Brainstorming: Generating ideas for names, taglines, or different angles on a problem.

This is why people are whispering about AGI. When a machine can do this much white-collar work, it starts to feel like a new kind of intelligence.

A computer monitor is completely covered in a chaotic arrangement of colorful sticky notes.

Where It All Breaks Down

But it's a fragile intelligence. It's a mile wide and an inch deep. The moment a task requires genuine understanding, common sense, or persistent state, the illusion shatters.

These models are masters of syntax and pattern matching, not semantics and causation. They know what word is likely to follow another based on trillions of examples, but they don't know what anything means. This leads to a few classic failure modes.

First, there's the reasoning problem. Ask a simple riddle: "I have two coins that total 30 cents, and one of them is not a nickel. What are the two coins?" Many powerful models will stumble, saying it's impossible. They fixate on "one is not a nickel" and apply it to both coins. The answer, of course, is a quarter and a nickel (the other one isn't a nickel).

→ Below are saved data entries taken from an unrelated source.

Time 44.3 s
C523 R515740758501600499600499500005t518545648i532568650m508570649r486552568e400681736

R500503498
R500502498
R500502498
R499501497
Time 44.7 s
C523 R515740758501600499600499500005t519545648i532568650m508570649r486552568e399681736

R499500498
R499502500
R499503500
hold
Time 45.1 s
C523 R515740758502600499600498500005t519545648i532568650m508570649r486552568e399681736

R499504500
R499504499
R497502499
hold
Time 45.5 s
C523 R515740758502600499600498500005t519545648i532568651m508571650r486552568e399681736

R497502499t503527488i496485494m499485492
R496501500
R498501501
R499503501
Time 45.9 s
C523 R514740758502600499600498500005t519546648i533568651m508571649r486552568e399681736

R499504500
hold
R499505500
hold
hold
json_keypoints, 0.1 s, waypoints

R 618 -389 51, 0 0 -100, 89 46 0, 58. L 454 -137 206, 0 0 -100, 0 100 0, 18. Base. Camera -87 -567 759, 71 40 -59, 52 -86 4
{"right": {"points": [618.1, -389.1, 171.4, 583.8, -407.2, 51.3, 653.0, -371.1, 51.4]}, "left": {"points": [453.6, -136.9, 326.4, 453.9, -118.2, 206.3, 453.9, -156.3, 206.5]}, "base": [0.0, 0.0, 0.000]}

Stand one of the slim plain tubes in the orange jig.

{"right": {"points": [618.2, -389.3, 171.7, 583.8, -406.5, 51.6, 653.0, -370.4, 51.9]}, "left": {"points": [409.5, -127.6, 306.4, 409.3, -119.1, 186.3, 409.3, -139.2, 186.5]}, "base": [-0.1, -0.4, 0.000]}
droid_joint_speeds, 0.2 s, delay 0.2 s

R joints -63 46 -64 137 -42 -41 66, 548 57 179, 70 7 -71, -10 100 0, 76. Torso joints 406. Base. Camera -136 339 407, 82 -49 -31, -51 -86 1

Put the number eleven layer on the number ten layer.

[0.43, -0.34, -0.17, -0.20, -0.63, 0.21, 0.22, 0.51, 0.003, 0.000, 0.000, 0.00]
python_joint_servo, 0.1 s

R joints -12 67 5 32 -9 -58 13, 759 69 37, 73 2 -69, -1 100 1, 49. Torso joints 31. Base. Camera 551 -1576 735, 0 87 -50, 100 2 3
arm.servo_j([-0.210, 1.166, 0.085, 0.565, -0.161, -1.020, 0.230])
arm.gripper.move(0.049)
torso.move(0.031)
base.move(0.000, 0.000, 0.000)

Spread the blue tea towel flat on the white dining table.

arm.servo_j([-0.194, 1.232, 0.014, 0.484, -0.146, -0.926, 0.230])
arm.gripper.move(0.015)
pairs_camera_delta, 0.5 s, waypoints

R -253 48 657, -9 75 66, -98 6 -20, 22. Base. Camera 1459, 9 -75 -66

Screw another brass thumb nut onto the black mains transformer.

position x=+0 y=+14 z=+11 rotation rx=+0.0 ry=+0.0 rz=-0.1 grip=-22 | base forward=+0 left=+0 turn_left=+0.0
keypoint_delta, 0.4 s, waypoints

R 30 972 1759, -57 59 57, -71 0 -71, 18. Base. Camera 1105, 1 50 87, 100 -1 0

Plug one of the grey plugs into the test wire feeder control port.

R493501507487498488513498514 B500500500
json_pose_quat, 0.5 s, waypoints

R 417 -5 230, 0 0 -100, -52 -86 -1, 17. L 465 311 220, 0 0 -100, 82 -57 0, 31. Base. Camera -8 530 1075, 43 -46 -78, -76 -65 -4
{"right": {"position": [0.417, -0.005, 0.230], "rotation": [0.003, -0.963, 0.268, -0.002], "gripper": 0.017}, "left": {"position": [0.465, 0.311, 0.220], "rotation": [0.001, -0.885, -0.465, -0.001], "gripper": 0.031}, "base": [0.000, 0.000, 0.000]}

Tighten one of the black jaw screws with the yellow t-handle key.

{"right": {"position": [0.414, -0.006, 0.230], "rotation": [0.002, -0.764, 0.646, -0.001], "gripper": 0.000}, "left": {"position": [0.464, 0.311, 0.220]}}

Second, they have no persistent memory or world model. Each interaction is stateless. This is why building autonomous agents is so hard. An AI agent tasked with "researching the best coffee makers and ordering one" will often get stuck in a loop, re-reading the same review page or forgetting the budget you gave it three steps ago. We use complex prompt engineering and external memory stores to fake this, but it's a brittle workaround.

Third, they are ungrounded. They have no concept of the physical world. They can tell you the boiling point of water, but they don't understand what "wet" feels like or why dropping a glass on the floor causes it to break. This is why we're not seeing AI-powered robots doing complex chores in our homes yet. Navigating the messy, unpredictable physical world requires an understanding that text-based training can't provide.

A technical blueprint is spread out over a workbench cluttered with tools and parts.

A Skilled Intern, Not a CEO

So, what's the right way to think about these tools? The best metaphor I've found is a brilliant, incredibly fast, and slightly unreliable intern.

This intern can draft reports, write code, and research topics faster than any human. But you can't trust their work without reviewing it. You can't give them a vague, multi-step project and expect them to manage it to completion. And you definitely wouldn't let them make a final, critical decision.

Use AI for what it's good at:

Acceleration: Turn a 10-hour task into a 2-hour task.
Scaffolding: Get the basic structure of a project in place quickly.
Translation: Convert information from one format to another (e.g., code to documentation, transcript to summary).

Don't use it for:

Strategy: High-level planning that requires deep domain knowledge.
Accountability: Anything where a mistake has serious consequences.
Autonomy: Fire-and-forget tasks that require long-term goals.

The AGI conversation is a distraction. It leads us to think in terms of replacing humans instead of augmenting them. The real work isn't about building a god-in-a-box, but about designing robust systems that use AI as a powerful component, with humans firmly in the loop.

Forget AGI. Focus on building tools that are predictably useful, not vaguely intelligent.